InvestSMART

Bureau signals end of boom in commodities

Australia's top commodities agency has detailed a year of woe for the resources industry and joined the Reserve Bank in declaring the peak of investment in the sector.
By · 23 May 2013
By ·
23 May 2013
comments Comments
Australia's top commodities agency has detailed a year of woe for the resources industry and joined the Reserve Bank in declaring the peak of investment in the sector.

The Bureau of Resources and Energy Economics revealed a sharp rise in the number of projects suffering cost blowouts or deferrals, and a steep decline in exploration spending. The findings - released on the same day investment bank Citi declared the "commodities supercycle" would end this year - will fuel perceptions the resources boom is over.

In its latest six-monthly report on major projects, the bureau estimated Australia had missed out on $149 billion worth of spending on resources projects over the past year, as a result of 18 big projects being deferred or cancelled.

The sum is likely to be conservative, given that many of the 18 projects were listed with values far below what had recently been discussed in the market.

The Browse LNG project was judged by the bureau to be worth $36 billion in deferred spending.

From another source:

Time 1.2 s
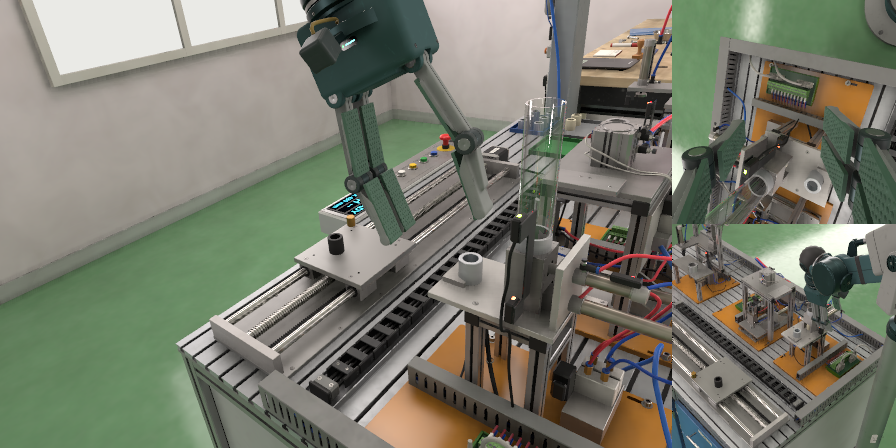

However, those close to the project believe it was set to cost closer to $80 billion before the operator, Woodside, decided to investigate other options.

For projects going ahead, the bureau calculated that $28.5 billion worth of cost blowouts had been endured over the same period, with Chevron's Gorgon project heading the list.

Those blowouts accounted for about 11 per cent of the $268 billion committed to resources projects in Australia.

This means the peak of investment in the sector would have been last year had the cost blowouts not inflated this year's figures.

In declaring this year to be the peak of the investment cycle, the bureau forecast committed investment to fall by $8 billion next year and $63 billion in 2015. By 2017, committed investment is tipped to be back at 2007 levels - about $60 billion.

There was further grim news in the bureau's account of exploration spending, which was shown to be sharply lower long before the Gillard government imposed tighter tax rules on exploration last week.

High-risk "greenfield" exploration spending in the December quarter was $264 million, down by 16 per cent from the September quarter and 27 per cent from the June quarter.

"This year should provide full affirmation that the commodity supercycle has finally ended and should usher in the first 'normal' year in over a decade in which, broadly, commodity prices end the year lower than when the year started," the Citi team wrote.
Google News
Follow us on Google News
Go to Google News, then click "Follow" button to add us.
Share this article and show your support
Free Membership
Free Membership
InvestSMART
InvestSMART
Keep on reading more articles from InvestSMART. See more articles
Join the conversation
Join the conversation...
There are comments posted so far. Join the conversation, please login or Sign up.

Frequently Asked Questions about this Article…

The bureau said the resources sector faced a tough year with a sharp rise in projects suffering cost blowouts or being deferred, a steep fall in exploration spending, and signs that investment has peaked — findings that add to views the commodities boom may be over.

Investment bank Citi and the bureau both signalled the peak of the investment cycle, with Citi saying this year should confirm the commodities supercycle has ended — a view supported by falling committed investment and weaker exploration activity reported in the bureau's study.

The bureau estimated Australia missed out on about $149 billion of spending over the past year after 18 major projects were deferred or cancelled, noting that this figure is likely conservative in some cases.

Cost blowouts totalled about $28.5 billion over the period, led by Chevron's Gorgon project, and represented roughly 11% of the $268 billion already committed to resources projects — inflating this year's figures and contributing to the perception that peak investment has passed.

The bureau forecast committed investment to fall by $8 billion next year and by $63 billion in 2015, with committed investment potentially reverting to around 2007 levels — about $60 billion — by 2017.

High‑risk greenfield exploration fell to $264 million in the December quarter, down 16% from the September quarter and 27% from the June quarter; lower exploration spending can signal fewer new projects ahead, which affects long‑term supply, company pipelines and investor expectations.

The report called out the Browse LNG project (the bureau valued its deferred spending at $36 billion, though some insiders suggested it could have been closer to $80 billion) and Chevron's Gorgon project for large cost blowouts; Woodside was mentioned in relation to Browse, and Citi and the Reserve Bank were cited for similar views on the investment peak.

Watch committed investment levels, announcements of project deferrals or cancellations, reported cost blowouts on major projects, and quarterly exploration spending figures — all of which the bureau highlighted as key indicators that helped signal the end of the recent resources investment boom.